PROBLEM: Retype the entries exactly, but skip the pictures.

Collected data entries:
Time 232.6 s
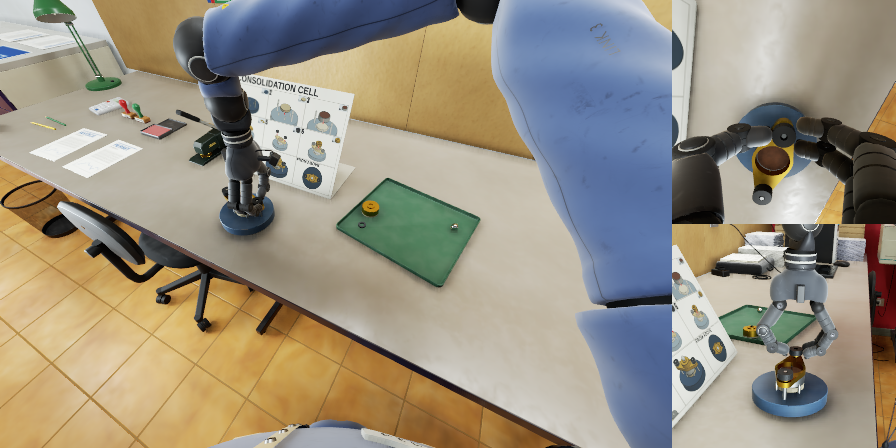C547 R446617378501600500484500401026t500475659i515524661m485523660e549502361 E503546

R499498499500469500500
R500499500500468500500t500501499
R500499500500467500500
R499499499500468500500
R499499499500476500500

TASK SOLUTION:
Time 232.6 s
C547 R446617378501600500484500401026t500475659i515524661m485523660e549502361 E503546

R499498499500469500500
R500499500500468500500t500501499
R500499500500467500500
R499499499500468500500
R499499499500476500500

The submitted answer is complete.